A dor de garganta é classicamente descrita quando falamos de infecção, visto que a faringe é o local onde ocorrem os processos inflamatórios e é considerada uma porta de entrada para muito dos agentes infecciosos, como vírus, bactérias e fungos. No entanto, apesar desta região servir como via de acesso para o microrganismo, o curso da infecção geralmente é autolimitado, tendo sua resolução em poucos dias.

A faringite aguda (FA) é caracterizada pelo início rápido de dor de garganta (odinofagia) e inflamação faríngea. O exsudato pode ou não estar presente e, é de suma importância, que você saiba que a presença de placas nas tonsilas palatinas não é um sinal patognomônico para infecção bacterina, uma vez que há etiologias virais, tais como vírus Epstein-Barr e adenovírus, que também apresentam essa característica.

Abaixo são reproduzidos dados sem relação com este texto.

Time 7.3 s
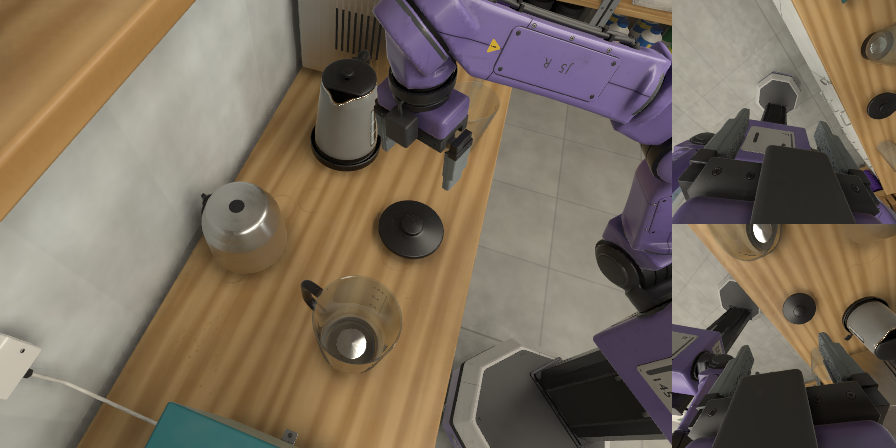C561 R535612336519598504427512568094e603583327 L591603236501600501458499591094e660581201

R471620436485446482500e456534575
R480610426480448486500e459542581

A faringite aguda pode ser causada tanto por vírus como bactérias, sendo os agentes virais a causa mais comum dentre elas. Os vírus da via respiratória, como por exemplo o rinovírus, coronavírus, vírus da influenza, parainfluenza e adenovírus, constituem a causa identificável mais habitual. O vírus herpes simples (VHS), coxsackie, citomegalovírus, Epstein-Baar e a infecção aguda pelo vírus da imunodeficiência humana (HIV), são outros agentes envolvidos na gênese da FA, contudo, apresentam uma menor frequência quando comparados aos anteriores.   

A faringite aguda de origem bacteriana é, principalmente, associada ao Estreptococcus pyogenes, uma bactéria beta hemolítica do grupo A. Entretanto, ela não é a única, pois já foi observado, em menores proporções, infecções contendo Fusobacterium necrophorum, Corynebacterium diphtheriae, Corynebacterium ulcerans, Yersina enterocolitica, Treponema pallidum, M. pneumoniae y C. pneumoniae.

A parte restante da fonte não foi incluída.